Эдвардаса не было очень долго, он все оправдывал свое отсутствие важными делами, а у меня от жары плавились мозги и таяли последние капли терпения, я снова была настроена решительно и готова поставить все точки над и. Когда так долго нет осадков, в природе как будто накапливается дурная энергия, ненаходящая выхода агрессия, люди буквально звереют, нервничают больше обычного. Мое озверение уже зашкаливало.
Эдвардас приехал после обеда и, по своему обыкновению, любя что-нибудь поизображать, я изобразила легкую холодность, такое светское равнодушие, даже не для него играя этот спектакль, а для себя, потому что от такого приема мне легче было бы перейти к выяснению наших отношений. Он, казалось, ничего не замечал, моя игра проходила в одни ворота, без зрителей, без критиков. Когда Женька уснул, я вышла на кухню, постройневшая и прекрасная. Гонки на молочную кухню могут раздражать, надоесть, но одно очевидно — они полезны для талии.
-Мне надо с тобой поговорить, — это Эдвардас сказал, а не я, первый раз в жизни он хотел поговорить со мной, до этого момента его главной задачей было оставить все так, как есть, не менять ничего, поддерживать зыбкое равновесие. От неожиданности мне стало плохо, я поняла, что этот разговор будет неприятен, что случилось что-то нехорошее, ведь не руку же и сердце можно предлагать таким тоном!

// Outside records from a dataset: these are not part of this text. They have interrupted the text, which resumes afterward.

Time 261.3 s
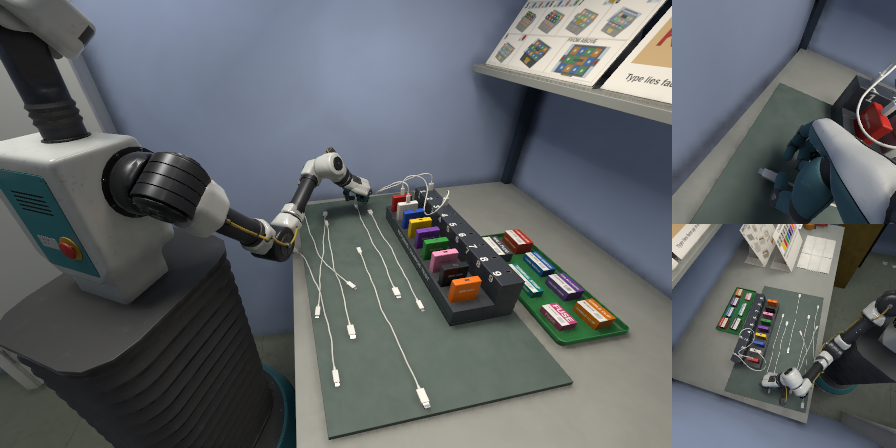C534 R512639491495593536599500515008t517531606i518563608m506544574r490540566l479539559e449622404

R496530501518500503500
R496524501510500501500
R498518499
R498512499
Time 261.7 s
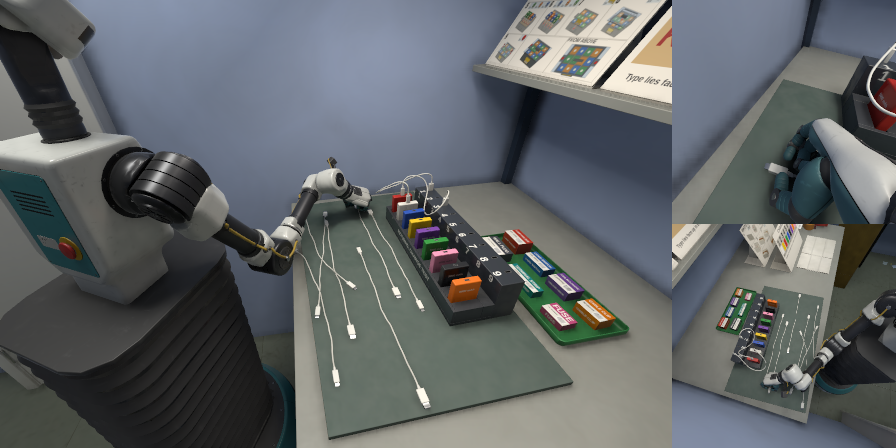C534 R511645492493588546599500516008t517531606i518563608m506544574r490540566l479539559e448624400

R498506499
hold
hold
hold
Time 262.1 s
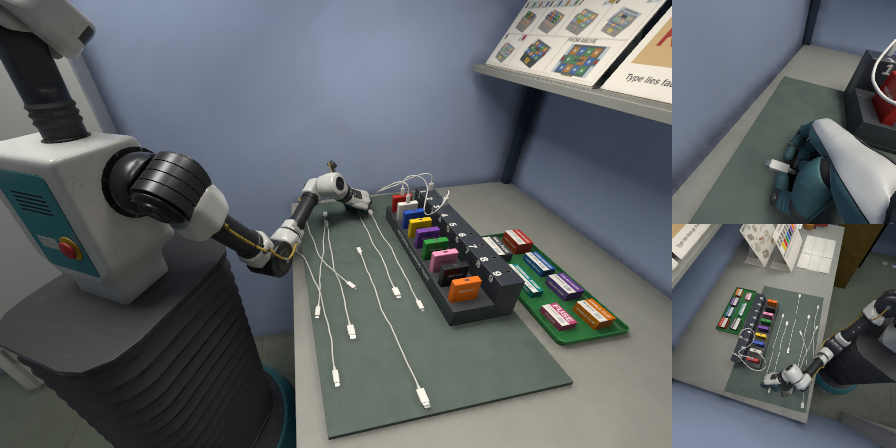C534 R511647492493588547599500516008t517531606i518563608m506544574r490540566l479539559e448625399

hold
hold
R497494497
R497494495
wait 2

-Я был у врача, разговаривал с ним начистоту, он сказал, что мне осталось лет пять.
Он так спокойно сказал, что я даже не поняла, пять лет чего ему осталось, о чем мы сейчас, в общем-то.
-Я говорил с детьми, они все знают и про тебя, и про Женю, я объяснил им как мог.
Боже мой! Я так долго мечтала об этом, но только чтобы это не было вот так, как какой-то приговор всему, нашим чувствам, моим мечтам, жизни вообще.
-Может быть, этот врач ошибается? — я сказала первую попавшуюся мне фразу, наверно идиотскую, наверно неуместную, у меня и времени не было, чтобы обдумывать свои слова.
-Он не ошибается, я давно уже знал обо всем, но как-то закрывал глаза, тебе вот жизнь испортил, все не хотелось верить, а это правда.
Я знала, что теперь должна просто поддержать его, обнять, приласкать, сделать страшную развязку более призрачной.
-Мы все переживем с тобой вместе, раз теперь все о нас знают, значит и скрываться никакого смысла нет, сколько получится, столько и проживем.
Эдвардас как-то невнятно отбивался, был непривычно тихим, но любовью мы все равно занимались в эту ночь, правда с каким-то исступлением и горечью, когда удовольствие приходит вместе со слезами.
-Я поеду завтра в Литву, времени мало, дел много.
Я даже не стала противоречить и возмущаться, сегодня было нельзя.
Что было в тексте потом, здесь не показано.